2.2 Integrated “space–air–ground–sea” measurement technology of marine bridge engineering
2.2.1 Key issues
Marine bridge engineering projects typically have large scales, novel structures, and unique geographical locations. Many conventional measurement techniques and methods in engineering surveys cannot meet the real time, fast, and accurate requirements of marine bridge engineering. However, satellite navigation and positioning technology is unique since it can meet these requirements. This advantage has become an inevitable trend, but there are still several engineering measurement problems to be solved in the survey design, construction, and operation management stages
[7].
2.2.2 Technological development directions
(1) Surveying and mapping technology of the marine bridge engineering survey and design stage
Based on the BeiDou satellite navigation system (BDS) independently developed by China, the global positioning system (GPS), Russia’s global navigation satellite system (GLONASS), and other satellite positioning systems, auxiliary multimode global navigation is possible.

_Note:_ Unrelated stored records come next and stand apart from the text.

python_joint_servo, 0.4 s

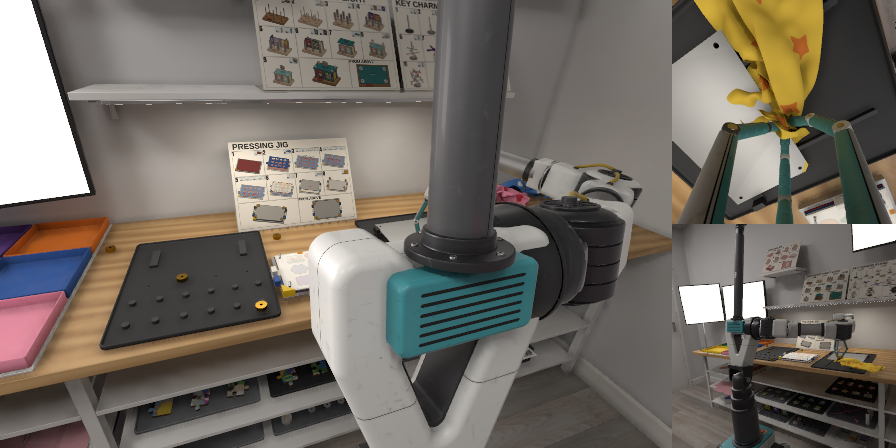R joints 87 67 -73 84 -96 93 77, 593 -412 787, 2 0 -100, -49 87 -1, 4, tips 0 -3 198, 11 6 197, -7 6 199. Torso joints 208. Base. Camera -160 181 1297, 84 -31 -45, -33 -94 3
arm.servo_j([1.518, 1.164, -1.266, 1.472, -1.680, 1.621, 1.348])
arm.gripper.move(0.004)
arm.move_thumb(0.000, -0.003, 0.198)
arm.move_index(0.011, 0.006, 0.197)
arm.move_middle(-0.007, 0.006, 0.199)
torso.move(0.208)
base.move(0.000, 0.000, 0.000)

Global navigation satellite system (GNSS) technology possesses advantages such as high automation, all-weather operation, high precision, real-time operation, flexible layout, and convenient operation in establishing a control network in the bridge survey and design stage. GNSS can overcome the positioning of a single satellite system, which can be blocked by local signals, insufficient satellite coverage, and defects affecting positioning performance. GNSS technology assists in the measurement of underwater topography with centimeter-level or greater precision and it is necessary to conduct research on the GNSS vertical reference establishment and conversion technology of marine bridge engineering
[8]. Simultaneously, the development of drone technology, which breaks through the limitations of traditional oceanographic terrain mapping methods, will greatly improve the work efficiency and automation.

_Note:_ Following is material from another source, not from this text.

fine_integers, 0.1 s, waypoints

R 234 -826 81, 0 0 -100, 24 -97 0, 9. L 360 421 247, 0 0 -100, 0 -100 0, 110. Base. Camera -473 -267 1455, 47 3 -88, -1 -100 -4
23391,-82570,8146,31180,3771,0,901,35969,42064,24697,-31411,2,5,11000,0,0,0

(2) Surveying and mapping technology in the construction stage of marine bridge engineering
Marine bridge construction positioning technology based on GNSS possesses advantages such as all-weather, high precision, wide compatibility, and easy management. This technology can provide an intuitive, accurate, and continuous overview of ship position, heading, and construction area as well as continuous three-shift and all-weather operation for ship construction. Simultaneously, the 3D laser scanning technology can automatically verify component dimension correctness, presimulate the assembly process, check the construction quality, and evaluate the accuracy of bridge construction. Unmanned aerial vehicle (UAV) inspection technology can grasp the construction status in real time, enabling real-time construction monitoring and scheduling when combined with communications and geographic information system technologies.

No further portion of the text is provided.